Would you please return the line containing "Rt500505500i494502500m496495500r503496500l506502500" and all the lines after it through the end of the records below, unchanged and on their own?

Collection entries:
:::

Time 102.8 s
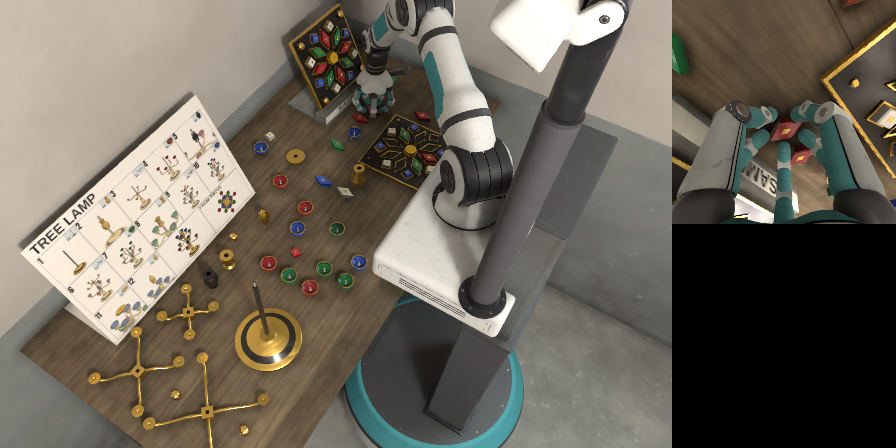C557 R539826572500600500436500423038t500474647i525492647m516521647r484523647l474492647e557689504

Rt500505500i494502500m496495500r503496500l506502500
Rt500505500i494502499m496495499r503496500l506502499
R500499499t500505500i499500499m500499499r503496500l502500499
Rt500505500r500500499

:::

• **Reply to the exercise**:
Rt500505500i494502500m496495500r503496500l506502500
Rt500505500i494502499m496495499r503496500l506502499
R500499499t500505500i499500499m500499499r503496500l502500499
Rt500505500r500500499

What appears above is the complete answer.